Por estes dias, em que a chuva resolveu aparecer, dando a esta primavera uma tonalidade mais cinzenta e cumprindo o ditado de que, «Abril águas mil», tenho pensado, em como em Portugal, ninguém estabelece um plano de acção. Ninguém planifica. Ninguém estabelece objectivos e caminhos para lá chegar. Os partidos, arrastam uma indefinição ideológica e, mesmo com programas políticos (ou pseudopolíticos), estes são feitos em função das circunstâncias. Carecem de uma matriz identitária e de identidade.

Esta ideia vem a propósito das jornadas parlamentares do PS, que decorreram em Bragança, primeiro e, depois, a prática governativa deste governo do PSD.
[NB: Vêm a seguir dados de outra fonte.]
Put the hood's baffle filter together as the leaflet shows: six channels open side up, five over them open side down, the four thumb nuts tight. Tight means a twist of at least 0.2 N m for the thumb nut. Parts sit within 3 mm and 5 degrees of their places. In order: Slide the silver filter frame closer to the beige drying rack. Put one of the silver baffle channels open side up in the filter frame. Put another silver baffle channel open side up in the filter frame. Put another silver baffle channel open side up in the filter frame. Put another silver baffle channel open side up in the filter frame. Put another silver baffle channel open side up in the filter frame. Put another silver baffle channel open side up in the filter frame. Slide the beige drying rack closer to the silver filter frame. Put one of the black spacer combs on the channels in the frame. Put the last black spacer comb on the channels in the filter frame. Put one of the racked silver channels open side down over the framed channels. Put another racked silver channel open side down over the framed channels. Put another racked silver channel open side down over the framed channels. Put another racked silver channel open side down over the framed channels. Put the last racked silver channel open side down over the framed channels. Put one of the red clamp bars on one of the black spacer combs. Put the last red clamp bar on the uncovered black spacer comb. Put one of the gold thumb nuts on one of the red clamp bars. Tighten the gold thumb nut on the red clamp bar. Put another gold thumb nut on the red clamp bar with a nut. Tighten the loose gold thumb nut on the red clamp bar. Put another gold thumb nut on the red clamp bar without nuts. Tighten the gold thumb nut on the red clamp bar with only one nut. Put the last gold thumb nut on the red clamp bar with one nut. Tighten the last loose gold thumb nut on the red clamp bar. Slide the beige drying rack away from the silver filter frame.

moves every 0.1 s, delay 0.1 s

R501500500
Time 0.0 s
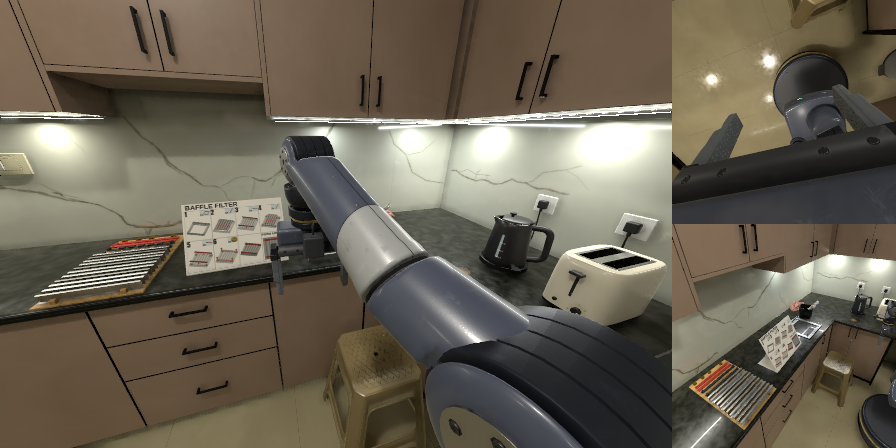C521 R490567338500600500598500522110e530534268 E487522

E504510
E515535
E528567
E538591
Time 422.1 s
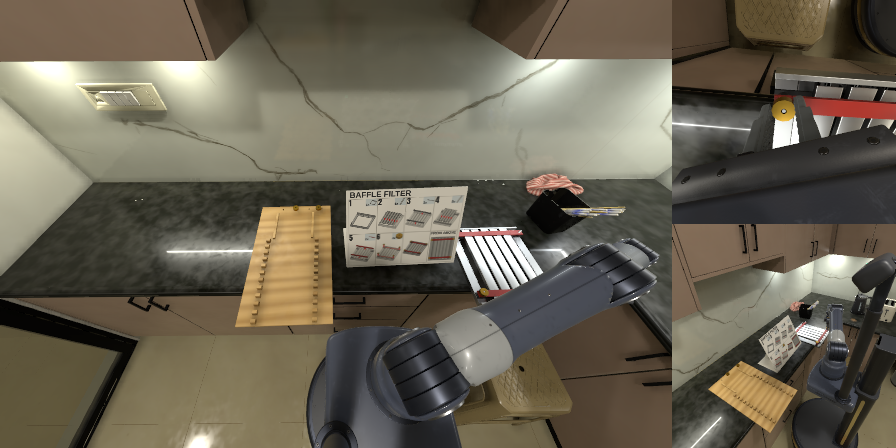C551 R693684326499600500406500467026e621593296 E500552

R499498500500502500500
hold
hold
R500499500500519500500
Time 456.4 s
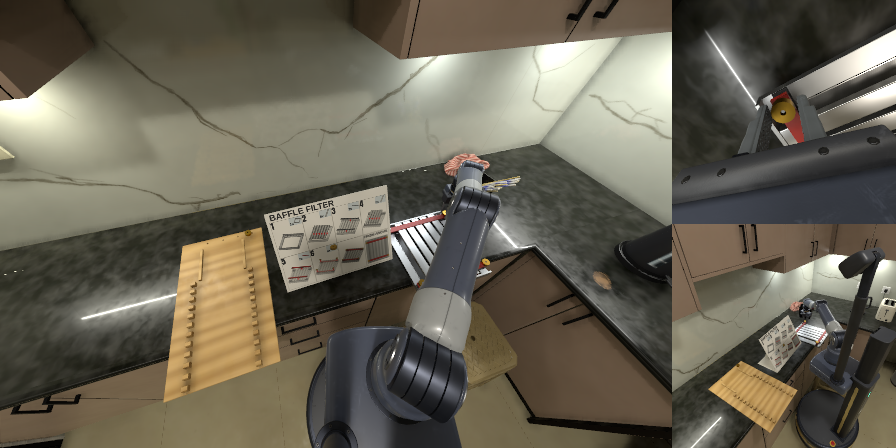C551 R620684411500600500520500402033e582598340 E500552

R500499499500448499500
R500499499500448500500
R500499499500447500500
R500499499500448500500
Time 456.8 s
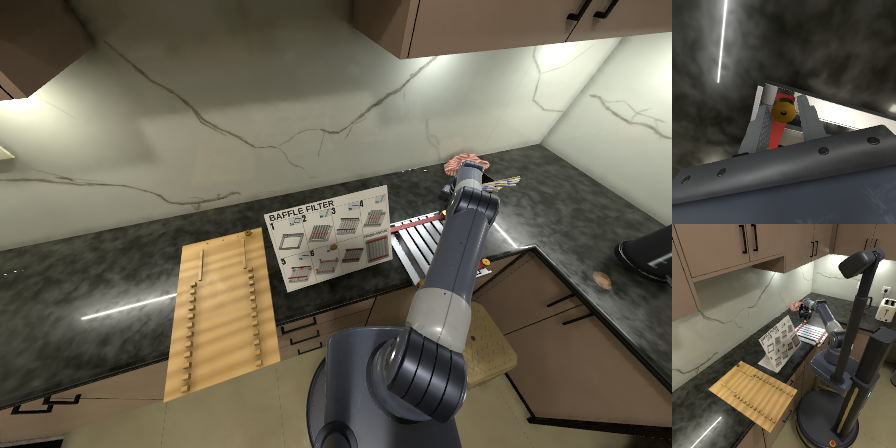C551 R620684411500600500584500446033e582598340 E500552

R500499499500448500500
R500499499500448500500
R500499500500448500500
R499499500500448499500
António José Seguro, líder do PS, discursava e apregoava para os seus deputados de que este governo estava a ignorar o interior. Fiquei pasmado! Então não foi o PS que foi fechando escolas, centros de saúde, estações dos correios? Ah! Mas antes estavam no governo. Agora, como já não estão, volta o discurso do interior. Serve como exemplo de um discurso feito em função das circunstâncias.
Depois, comparem o discurso do primeiro-ministro agora e do candidato a primeiro-ministro antes. Palavras como «não aumentamos impostos», «não serão pedidos mais sacrifícios aos que menos têm», são palavras que depressa o vento levou. O que prova que os programas e os discursos são vazios. As ideias inexistentes.
Esta semana trouxe ao de cima a verdade crua e nua do acordo de concertação social. É mau e, como tal, provocou alterações na lei laboral más. E mesmo assim, o governo não o está a cumprir. Guardei a cara de espantado do secretário-geral da UGT… O ministro da economia apresentou esta semana a nova proposta do governo para o valor da indeminização aos trabalhadores por despedimento, 7 a 13 dias por cada ano de trabalho. Argumentos: para ficarmos enquadrados com a média da União Europeia. Exactamente como os alemães, já que ganhamos exactamente o mesmo! Brilhante este ministro. Outro argumento, que existe um estudo que aponta nesse sentido. Claro que faltava cá o estudo! Há sempre um estudo! Mas nunca se sabe quem o fez, onde está, quem o encomendou. Tal e qual como os estudos do Sr. George, director eterno geral da saúde, contra o tabaco. E, por fim, o argumento da troika. Sempre a troika, como costas grandes para impor restrições aos mais fracos. A mesma troika exige o corte nas rendas das PPP’s, mas aqui só se ouvem palavras vãs. Esta prática de governar, negando tudo o que se disse, prejudica a democracia porque, essencialmente, afasta as pessoas da política e, principalmente, dos partidos. E os portugueses têm-no mostrado em cada acto eleitoral.
O primeiro pacto ou acordo que os políticos e os partidos têm que fazer com o eleitorado é o da confiança. É esta confiança o suporte da prática política e do funcionamento da democracia e das suas instituições. Mas para isso, como disse, é necessário a existência de uma matriz ideológica que seja identitária e, por isso, identifique.
O panorama nacional mostra, e demonstra, um arco político ideologicamente errante, politicamente vazio e eticamente duvidoso.
Podemos dizer, diz-me se estás no poder ou na oposição e eu direi quem és.

P.S. Esta semana o FMI emitiu um relatório, onde aponta que Portugal, depois da intervenção da troika, terá muitas dificuldades em relançar a economia. Nada de novo, basta seguir o rumo das políticas seguidas pelo governo. Mas o que admira é que, a base de muitas das políticas, são do próprio FMI! Mais, o FMI faz parte da troika! Esta troika não está cá, supostamente, para nos salvar? Este relatório é o reconhecimento próprio fracasso.